宮川選手は20歳になったばかりではあったが、「顔を出さないでの謝罪はありえない」と顔を出し、名前を名乗っての会見となった。
この問題では6日の試合以降、公の場に姿を見せていなかった日大の内田正人監督が19日にケガをした選手や保護者に直接会い、謝罪。監督辞任を表明したが、21日には被害を受けた選手の父親が会見を開き、被害届を出したことを発表した。
会見は冒頭、代理人の弁護士が問題が起こった後の経緯を時系列で説明。ここに至るまでに大学本部からの事情聴取は行われたものの、アメリカンフットボール部からの事情聴取は行われていないことが明かされた。24日に再び出されるとされる内田監督の再回答までに事情聴取が行われる可能性が低いことからこの日の会見に至ったことが説明された。
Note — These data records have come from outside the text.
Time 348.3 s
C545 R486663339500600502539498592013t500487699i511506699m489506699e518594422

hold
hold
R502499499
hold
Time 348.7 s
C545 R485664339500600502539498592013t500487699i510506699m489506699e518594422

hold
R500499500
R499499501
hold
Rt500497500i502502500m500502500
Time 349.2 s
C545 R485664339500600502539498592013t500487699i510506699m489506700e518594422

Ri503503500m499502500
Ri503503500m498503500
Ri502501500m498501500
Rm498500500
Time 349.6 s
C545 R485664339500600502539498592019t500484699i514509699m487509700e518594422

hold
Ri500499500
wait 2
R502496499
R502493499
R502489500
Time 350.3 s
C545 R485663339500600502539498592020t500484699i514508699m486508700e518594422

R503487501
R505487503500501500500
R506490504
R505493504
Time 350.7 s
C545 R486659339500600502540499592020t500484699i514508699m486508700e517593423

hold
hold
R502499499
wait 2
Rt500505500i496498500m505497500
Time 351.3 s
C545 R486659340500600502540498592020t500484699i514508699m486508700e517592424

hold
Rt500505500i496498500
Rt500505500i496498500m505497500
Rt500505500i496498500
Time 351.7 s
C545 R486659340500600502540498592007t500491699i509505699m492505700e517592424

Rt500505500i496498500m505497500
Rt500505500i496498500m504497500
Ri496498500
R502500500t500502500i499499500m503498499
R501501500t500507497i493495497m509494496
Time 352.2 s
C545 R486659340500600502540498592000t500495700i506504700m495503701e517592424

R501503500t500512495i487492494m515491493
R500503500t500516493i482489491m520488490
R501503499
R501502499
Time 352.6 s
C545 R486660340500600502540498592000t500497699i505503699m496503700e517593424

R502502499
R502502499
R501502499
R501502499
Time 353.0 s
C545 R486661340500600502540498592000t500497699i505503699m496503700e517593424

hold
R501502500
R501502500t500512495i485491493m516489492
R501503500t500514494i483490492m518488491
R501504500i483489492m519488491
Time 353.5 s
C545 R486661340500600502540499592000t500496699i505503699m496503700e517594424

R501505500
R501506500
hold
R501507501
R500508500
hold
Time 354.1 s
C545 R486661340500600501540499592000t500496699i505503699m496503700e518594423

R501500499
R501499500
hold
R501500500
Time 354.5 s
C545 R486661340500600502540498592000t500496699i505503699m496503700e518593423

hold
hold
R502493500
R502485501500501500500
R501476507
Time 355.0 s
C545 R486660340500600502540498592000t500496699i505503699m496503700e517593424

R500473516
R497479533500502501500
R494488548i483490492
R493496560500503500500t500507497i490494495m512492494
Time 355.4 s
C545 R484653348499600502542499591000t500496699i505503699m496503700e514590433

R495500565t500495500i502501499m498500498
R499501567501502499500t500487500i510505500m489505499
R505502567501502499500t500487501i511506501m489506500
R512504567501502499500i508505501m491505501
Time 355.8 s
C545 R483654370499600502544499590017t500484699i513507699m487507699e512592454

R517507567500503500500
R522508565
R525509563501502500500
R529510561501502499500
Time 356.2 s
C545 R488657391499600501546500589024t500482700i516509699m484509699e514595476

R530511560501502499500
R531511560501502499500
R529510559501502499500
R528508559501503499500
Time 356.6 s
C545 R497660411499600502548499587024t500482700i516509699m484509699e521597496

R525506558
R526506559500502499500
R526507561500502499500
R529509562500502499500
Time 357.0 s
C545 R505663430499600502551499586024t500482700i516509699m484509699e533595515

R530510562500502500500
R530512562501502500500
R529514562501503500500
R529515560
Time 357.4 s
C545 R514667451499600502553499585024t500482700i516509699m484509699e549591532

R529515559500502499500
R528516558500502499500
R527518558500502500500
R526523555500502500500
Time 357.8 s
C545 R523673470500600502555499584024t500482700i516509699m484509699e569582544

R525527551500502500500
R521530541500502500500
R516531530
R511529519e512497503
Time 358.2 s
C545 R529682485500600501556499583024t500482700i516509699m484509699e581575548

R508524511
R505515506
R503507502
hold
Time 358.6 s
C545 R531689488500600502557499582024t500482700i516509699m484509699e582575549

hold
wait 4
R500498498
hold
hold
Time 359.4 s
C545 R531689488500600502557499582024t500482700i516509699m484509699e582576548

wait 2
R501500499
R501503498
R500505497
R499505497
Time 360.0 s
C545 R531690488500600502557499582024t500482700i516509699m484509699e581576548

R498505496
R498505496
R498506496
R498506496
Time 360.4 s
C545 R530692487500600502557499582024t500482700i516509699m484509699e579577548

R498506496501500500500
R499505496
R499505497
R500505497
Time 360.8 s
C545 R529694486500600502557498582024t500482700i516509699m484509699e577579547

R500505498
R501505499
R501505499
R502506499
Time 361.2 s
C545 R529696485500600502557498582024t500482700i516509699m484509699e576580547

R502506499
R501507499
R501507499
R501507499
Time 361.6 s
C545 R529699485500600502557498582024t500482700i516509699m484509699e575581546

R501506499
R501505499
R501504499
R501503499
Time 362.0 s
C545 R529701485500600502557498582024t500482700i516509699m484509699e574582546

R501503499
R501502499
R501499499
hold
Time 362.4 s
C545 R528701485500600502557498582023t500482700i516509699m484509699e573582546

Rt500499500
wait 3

続けて宮川選手が陳述書を読み上げ、試合当日の行為に至る状況が語られた。
陳述書では5月3日の実戦形式の練習でのプレーが悪かったことから練習を外され、監督から「試合に出さない。辞めてもいい」、井上コーチから「練習も試合も出さない」と言われたこと。翌日に監督から日本代表を辞退するように迫られたこと、理不尽な理由でコーチから叱責されたこと。そして試合前日に井上コーチから「監督に、お前をどうしたら試合に出せるか聞いたら、相手のQBを1プレー目で潰せば出してやると言われた。“QBを潰しに行くんで僕を使ってください”と監督に言いに行け」「相手のQBがケガをして秋の試合に出られなかったらこっちの得だろう」「これは本当にやらなくてはいけないぞ」と念を押され、頭を坊主にしてくることを指示されたことを明かした。
そして迎えた試合当日、メンバー表に自分の名前がなかったことから、試合前の練習時に井上コーチに確認し「今行ってこい」と言われたことから、監督に直接「相手のQBを潰しに行くんで使ってください」と言いに行ったところ、そこで監督に「やらなきゃ意味ないよ」と言われたという。戻って、井上コーチに監督の言葉を伝え「リード(DLの本来のプレー)をしないでQBに突っ込みますよ」と確認すると、井上コーチは「思いっきり行ってこい」と言い、さらに試合前の整列の時に「できませんでしたじゃ、すまされないぞ。分かってるな」と念を押されたことを明かした。